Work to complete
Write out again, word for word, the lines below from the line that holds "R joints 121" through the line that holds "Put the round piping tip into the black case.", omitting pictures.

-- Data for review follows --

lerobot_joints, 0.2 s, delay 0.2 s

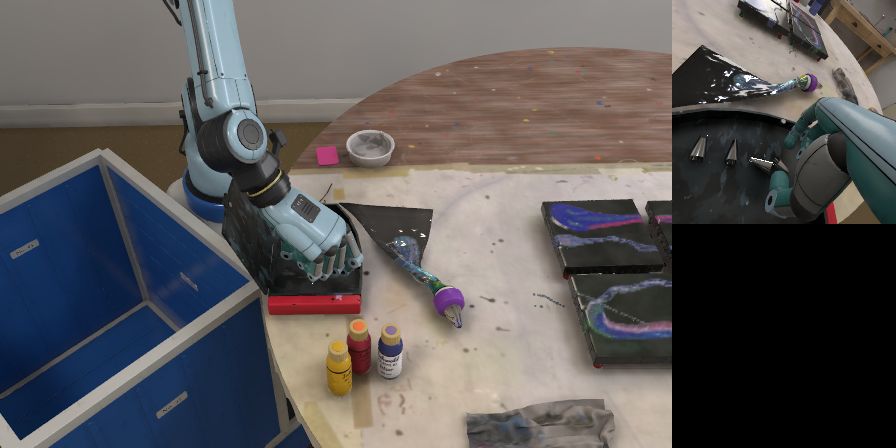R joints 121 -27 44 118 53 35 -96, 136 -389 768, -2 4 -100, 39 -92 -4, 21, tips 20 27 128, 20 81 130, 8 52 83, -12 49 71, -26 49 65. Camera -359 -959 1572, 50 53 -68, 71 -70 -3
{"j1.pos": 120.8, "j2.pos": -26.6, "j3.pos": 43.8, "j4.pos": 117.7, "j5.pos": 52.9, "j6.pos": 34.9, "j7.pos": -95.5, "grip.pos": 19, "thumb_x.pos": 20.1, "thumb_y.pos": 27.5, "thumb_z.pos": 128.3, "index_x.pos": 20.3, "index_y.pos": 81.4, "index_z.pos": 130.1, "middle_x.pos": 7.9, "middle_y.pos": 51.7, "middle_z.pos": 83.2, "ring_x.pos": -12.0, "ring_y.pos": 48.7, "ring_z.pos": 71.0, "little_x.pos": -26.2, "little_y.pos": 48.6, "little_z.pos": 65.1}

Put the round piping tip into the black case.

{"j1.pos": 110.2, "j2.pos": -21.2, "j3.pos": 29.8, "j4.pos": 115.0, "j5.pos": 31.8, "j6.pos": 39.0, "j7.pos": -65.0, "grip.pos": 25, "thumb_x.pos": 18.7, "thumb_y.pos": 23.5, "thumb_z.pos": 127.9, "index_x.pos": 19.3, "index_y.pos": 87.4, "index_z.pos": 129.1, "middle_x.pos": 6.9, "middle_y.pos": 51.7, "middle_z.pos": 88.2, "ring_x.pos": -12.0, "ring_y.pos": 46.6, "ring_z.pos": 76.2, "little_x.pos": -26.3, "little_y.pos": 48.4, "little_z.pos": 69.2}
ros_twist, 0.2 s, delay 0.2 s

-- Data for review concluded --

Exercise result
R joints 121 -27 44 118 53 35 -96, 136 -389 768, -2 4 -100, 39 -92 -4, 21, tips 20 27 128, 20 81 130, 8 52 83, -12 49 71, -26 49 65. Camera -359 -959 1572, 50 53 -68, 71 -70 -3
{"j1.pos": 120.8, "j2.pos": -26.6, "j3.pos": 43.8, "j4.pos": 117.7, "j5.pos": 52.9, "j6.pos": 34.9, "j7.pos": -95.5, "grip.pos": 19, "thumb_x.pos": 20.1, "thumb_y.pos": 27.5, "thumb_z.pos": 128.3, "index_x.pos": 20.3, "index_y.pos": 81.4, "index_z.pos": 130.1, "middle_x.pos": 7.9, "middle_y.pos": 51.7, "middle_z.pos": 83.2, "ring_x.pos": -12.0, "ring_y.pos": 48.7, "ring_z.pos": 71.0, "little_x.pos": -26.2, "little_y.pos": 48.6, "little_z.pos": 65.1}

Put the round piping tip into the black case.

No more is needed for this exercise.